Morir es entrar en la fiesta - Alfa y Omega

Hemos empezado el mes de noviembre con dos celebraciones tradicionales: la fiesta de Todos los Santos y la conmemoración de Todos los Fieles Difuntos. Ambas celebraciones nos ponen, por una parte, ante la verdad cristiana de la comunión de los santos y, por otra parte, ante la realidad de la muerte.

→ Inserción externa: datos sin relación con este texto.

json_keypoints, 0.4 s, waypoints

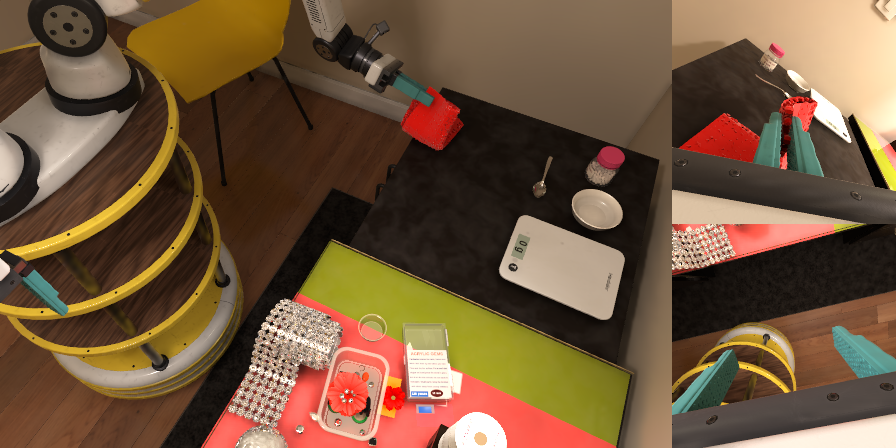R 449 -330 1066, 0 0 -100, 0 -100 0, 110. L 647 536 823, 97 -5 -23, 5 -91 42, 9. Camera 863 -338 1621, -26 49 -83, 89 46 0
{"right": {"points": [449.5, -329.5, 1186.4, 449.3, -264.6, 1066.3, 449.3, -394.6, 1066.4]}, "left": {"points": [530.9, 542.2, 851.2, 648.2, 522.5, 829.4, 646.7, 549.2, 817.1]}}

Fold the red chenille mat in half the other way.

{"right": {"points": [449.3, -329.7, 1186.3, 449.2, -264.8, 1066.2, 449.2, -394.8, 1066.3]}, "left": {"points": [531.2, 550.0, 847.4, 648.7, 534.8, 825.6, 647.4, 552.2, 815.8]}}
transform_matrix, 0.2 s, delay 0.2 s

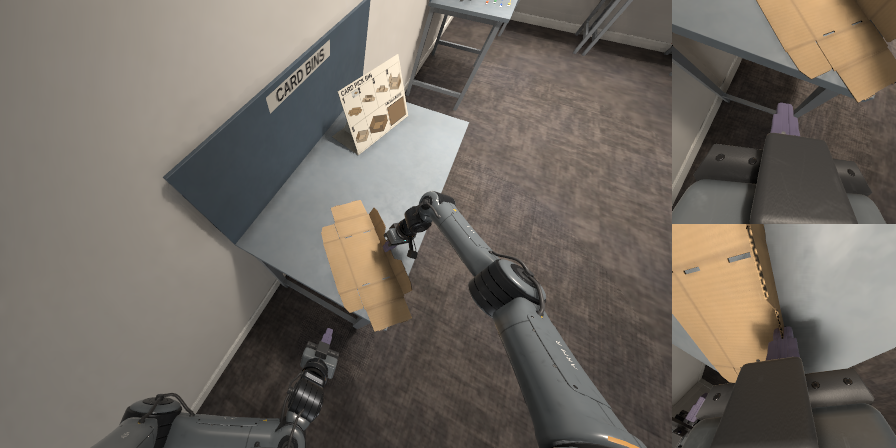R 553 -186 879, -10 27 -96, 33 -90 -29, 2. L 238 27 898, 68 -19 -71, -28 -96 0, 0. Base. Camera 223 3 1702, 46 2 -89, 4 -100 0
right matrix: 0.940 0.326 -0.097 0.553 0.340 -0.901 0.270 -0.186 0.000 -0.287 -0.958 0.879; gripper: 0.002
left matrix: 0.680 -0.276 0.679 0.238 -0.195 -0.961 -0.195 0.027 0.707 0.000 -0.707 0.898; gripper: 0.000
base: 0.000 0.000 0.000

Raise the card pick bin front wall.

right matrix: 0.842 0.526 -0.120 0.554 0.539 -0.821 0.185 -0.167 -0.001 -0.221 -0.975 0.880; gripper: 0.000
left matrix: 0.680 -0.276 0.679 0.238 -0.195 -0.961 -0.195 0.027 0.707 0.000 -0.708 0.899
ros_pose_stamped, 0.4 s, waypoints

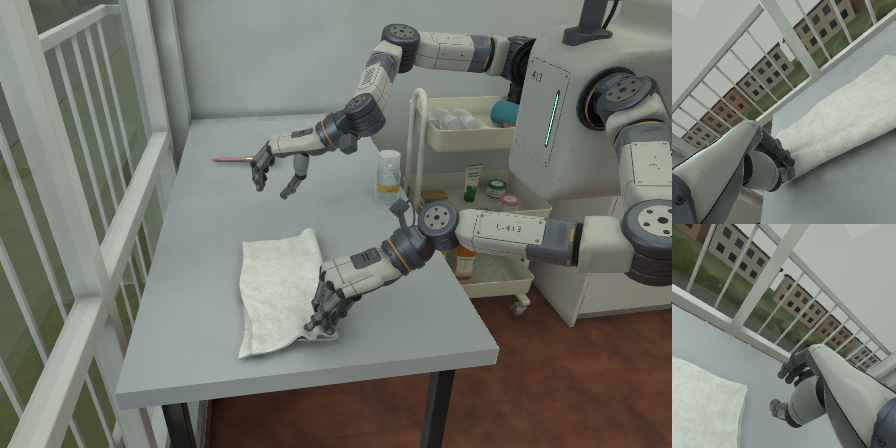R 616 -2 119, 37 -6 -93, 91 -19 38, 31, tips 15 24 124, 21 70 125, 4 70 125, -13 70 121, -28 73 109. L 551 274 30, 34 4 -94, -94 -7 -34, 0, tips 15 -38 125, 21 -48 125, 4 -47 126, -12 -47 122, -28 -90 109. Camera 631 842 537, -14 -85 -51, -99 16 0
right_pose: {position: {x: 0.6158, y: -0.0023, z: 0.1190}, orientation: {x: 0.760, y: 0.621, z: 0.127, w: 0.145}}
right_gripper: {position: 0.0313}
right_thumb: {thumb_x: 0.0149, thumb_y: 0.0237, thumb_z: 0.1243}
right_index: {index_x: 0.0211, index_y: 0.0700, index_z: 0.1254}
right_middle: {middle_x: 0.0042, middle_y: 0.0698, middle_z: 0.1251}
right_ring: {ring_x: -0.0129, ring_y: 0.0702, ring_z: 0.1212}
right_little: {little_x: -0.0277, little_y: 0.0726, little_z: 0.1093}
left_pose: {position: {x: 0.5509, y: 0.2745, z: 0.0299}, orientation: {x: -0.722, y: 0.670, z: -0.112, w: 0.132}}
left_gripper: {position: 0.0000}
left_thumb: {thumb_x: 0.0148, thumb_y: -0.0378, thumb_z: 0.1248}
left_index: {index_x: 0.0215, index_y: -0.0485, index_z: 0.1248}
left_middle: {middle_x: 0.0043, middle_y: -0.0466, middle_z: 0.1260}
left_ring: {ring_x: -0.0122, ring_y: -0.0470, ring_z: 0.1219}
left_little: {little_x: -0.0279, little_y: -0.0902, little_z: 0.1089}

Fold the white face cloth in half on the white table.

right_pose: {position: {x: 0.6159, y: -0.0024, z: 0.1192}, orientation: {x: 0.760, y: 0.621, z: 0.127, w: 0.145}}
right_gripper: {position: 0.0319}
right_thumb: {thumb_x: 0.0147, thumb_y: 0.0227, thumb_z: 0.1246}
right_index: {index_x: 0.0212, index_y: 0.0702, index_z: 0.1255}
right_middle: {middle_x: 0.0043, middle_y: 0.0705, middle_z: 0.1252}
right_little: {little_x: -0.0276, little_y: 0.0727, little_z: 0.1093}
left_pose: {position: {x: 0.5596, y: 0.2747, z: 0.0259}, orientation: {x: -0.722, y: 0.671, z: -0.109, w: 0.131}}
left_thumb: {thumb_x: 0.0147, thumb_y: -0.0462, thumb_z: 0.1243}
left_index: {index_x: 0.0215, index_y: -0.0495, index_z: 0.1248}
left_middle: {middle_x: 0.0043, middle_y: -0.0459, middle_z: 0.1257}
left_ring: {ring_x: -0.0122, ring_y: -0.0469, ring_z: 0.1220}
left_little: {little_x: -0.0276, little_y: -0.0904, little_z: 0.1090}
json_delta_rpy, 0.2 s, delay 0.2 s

Quisiera recordar un artículo del canónigo Martimort, titulado Cómo muere un cristiano. El autor no esconde que la muerte es «la más terrible de las congojas humanas, una ruptura que divide al hombre y conmueve a la naturaleza». Ahora bien, la muerte de Cristo es su victoria. Muriendo, destruyó nuestra muerte, reza el prefacio de Pascua. La muerte no es una meta, sino un paso, una Pascua.

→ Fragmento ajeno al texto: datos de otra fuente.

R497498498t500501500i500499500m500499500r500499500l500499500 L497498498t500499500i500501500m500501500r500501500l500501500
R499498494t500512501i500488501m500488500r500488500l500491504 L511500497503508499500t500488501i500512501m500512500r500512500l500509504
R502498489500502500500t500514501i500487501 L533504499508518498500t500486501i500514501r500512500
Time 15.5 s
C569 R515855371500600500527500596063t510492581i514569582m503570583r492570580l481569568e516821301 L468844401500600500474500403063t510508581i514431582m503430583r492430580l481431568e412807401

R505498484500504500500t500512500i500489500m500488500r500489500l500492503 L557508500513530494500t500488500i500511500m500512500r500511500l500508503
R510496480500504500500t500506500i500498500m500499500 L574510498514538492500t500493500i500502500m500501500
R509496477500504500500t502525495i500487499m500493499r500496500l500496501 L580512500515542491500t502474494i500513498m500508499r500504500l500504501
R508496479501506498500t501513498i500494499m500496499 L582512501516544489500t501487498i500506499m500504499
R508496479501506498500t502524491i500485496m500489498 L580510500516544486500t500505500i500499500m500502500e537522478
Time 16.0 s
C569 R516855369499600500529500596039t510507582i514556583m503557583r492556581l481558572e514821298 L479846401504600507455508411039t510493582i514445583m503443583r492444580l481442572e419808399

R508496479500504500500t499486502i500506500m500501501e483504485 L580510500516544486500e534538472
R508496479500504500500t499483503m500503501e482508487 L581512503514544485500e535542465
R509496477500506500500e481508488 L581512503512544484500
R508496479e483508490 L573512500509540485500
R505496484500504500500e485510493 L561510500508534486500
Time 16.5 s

El primer discípulo de Cristo cuya muerte nos es descrita en el Nuevo Testamento es el diácono san Esteban, que ofrece el testimonio por excelencia: el martirio. Mientras era lapidado, «Esteban repetía esta invocación: Señor Jesús, recibe mi espíritu. Luego, cayendo de rodillas, lanzó un grito: Señor, no les tengas en cuenta este pecado. Y, con estas palabras, expiró», dicen los Hechos de los Apóstoles. Lo que impresiona en este relato es la voluntad del narrador de remarcar el parecido entre la muerte de Esteban y la de Jesús. Como su Maestro, Esteban da su vida, reza y perdona a sus verdugos.

A partir de Esteban, los cristianos se esforzarán por identificarse con Cristo en el momento de la muerte. Los primeros cristianos comprenderán que también para ellos la muerte es una Pascua, la participación en la única Pascua de Cristo. Por eso, a pesar del sufrimiento y las luchas, es una fiesta; y, por ello, es también un acto de Iglesia, de comunidad, un acto que está marcado por un sacramento: el de la Comunión como viático con el Cuerpo y la Sangre de Cristo.

La palabra definitiva que sintetiza los sentimientos de Cristo al morir es: «Padre, a tus manos encomiendo mi espíritu». Ésta es la forma de morir que los primeros cristianos deseaban como gracia suprema. Éste es nuestro mayor consuelo -en la fe- ante la partida, siempre dolorosa, de aquellas personas a las que amamos.